I think about all my options, and decide the 3rd is the most adult-like thing to do. I approach and say hi, tell him he sounded good, pretend I am not pissed at all, the usual. I tell him I'm not staying, because I had a friend staying at my house that night, which was true. Could I have stayed longer? Yeah. But I was extremely uncomfortable and he clearly was not going to hang out with me the rest of the show. He says, "We should hang out sometime!" which is guy code for either "I never want to see you ever again" or "we should hang out sometime." It could go either way. I leave, and am pretty mad at myself for not foreseeing how poorly this was all going to go. Life was not an indie movie. I am just a Tinder girl, in a Tinder world. Life in matches. Not fantastic!

OOOH OOOH. COME ON EVERYONE SING ALONG.
We end up meeting up later the next week (I'm breaking my rule of chronological order but this is important to the story), so obviously I find an opportunity to bring it up. I mention that I felt a little ignored at his show, and he begins to look confused. He takes a few seconds to remember what happened that night. He claims he saw me when he was performing but didn't notice me standing nearby after. He explained that he was just doing his own thing and that's why he usually doesn't invite people he knows to his shows. HOW DID I MISS THAT BEFORE?!? He probably had tried to steer me away from coming and I wasn't getting the hint. I had the 500 Days of Summer soundtrack blasting too loudly in my head. Oops.

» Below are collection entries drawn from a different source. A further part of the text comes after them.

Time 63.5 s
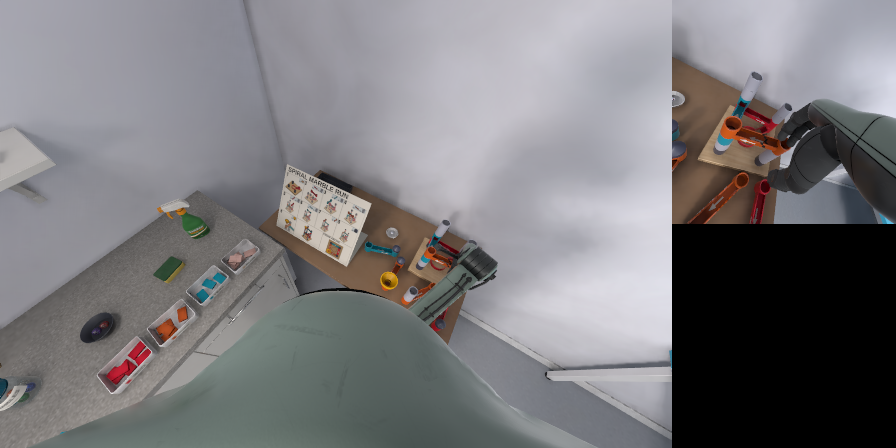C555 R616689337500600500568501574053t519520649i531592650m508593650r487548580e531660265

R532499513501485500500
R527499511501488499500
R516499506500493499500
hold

So basically, I misinterpreted everything and overreacted for no reason. Sounds about right! Way to go, me. We still talk sometimes but I think we both know it's not going to be anything serious. Although I never found out what shampoo he uses, I'm glad I gave it a chance. I learned that I really need to chill, and stop assuming the worst out of every man. The only upside to this is being pleasantly surprised when they do something very average. "You remembered my name??? Wow you're a gem, what are you doing for the rest of your life? You busy? Wanna get married?" But I will try to rewire my brain to stop taking things personally, as much fun as it is to make everything about me. Sometimes a guy isn't trying to piss you off and is literally not thinking about it. Or anything. I still haven't figured out how this occurs. If I'm not thinking about anything, assume I am comatose and take me to the hospital immediately.